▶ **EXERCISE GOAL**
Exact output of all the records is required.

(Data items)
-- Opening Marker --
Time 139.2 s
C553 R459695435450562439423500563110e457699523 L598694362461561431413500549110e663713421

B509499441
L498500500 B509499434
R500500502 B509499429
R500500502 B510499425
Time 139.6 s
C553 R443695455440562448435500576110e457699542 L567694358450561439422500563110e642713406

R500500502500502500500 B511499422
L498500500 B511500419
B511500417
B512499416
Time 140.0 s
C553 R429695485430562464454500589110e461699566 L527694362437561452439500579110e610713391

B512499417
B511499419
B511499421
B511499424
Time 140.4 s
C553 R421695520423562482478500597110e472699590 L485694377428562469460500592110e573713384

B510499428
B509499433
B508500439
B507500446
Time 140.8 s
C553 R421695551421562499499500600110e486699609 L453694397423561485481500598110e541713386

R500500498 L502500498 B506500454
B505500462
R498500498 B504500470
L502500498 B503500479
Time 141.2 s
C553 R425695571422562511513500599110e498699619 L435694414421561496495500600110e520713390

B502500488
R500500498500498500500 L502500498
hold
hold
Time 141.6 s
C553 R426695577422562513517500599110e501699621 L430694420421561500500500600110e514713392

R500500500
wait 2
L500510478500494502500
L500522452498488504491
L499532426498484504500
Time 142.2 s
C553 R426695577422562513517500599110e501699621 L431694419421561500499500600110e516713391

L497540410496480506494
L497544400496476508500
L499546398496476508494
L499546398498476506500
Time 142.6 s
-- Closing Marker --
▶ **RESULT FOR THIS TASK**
Time 139.2 s
C553 R459695435450562439423500563110e457699523 L598694362461561431413500549110e663713421

B509499441
L498500500 B509499434
R500500502 B509499429
R500500502 B510499425
Time 139.6 s
C553 R443695455440562448435500576110e457699542 L567694358450561439422500563110e642713406

R500500502500502500500 B511499422
L498500500 B511500419
B511500417
B512499416
Time 140.0 s
C553 R429695485430562464454500589110e461699566 L527694362437561452439500579110e610713391

B512499417
B511499419
B511499421
B511499424
Time 140.4 s
C553 R421695520423562482478500597110e472699590 L485694377428562469460500592110e573713384

B510499428
B509499433
B508500439
B507500446
Time 140.8 s
C553 R421695551421562499499500600110e486699609 L453694397423561485481500598110e541713386

R500500498 L502500498 B506500454
B505500462
R498500498 B504500470
L502500498 B503500479
Time 141.2 s
C553 R425695571422562511513500599110e498699619 L435694414421561496495500600110e520713390

B502500488
R500500498500498500500 L502500498
hold
hold
Time 141.6 s
C553 R426695577422562513517500599110e501699621 L430694420421561500500500600110e514713392

R500500500
wait 2
L500510478500494502500
L500522452498488504491
L499532426498484504500
Time 142.2 s
C553 R426695577422562513517500599110e501699621 L431694419421561500499500600110e516713391

L497540410496480506494
L497544400496476508500
L499546398496476508494
L499546398498476506500
Time 142.6 s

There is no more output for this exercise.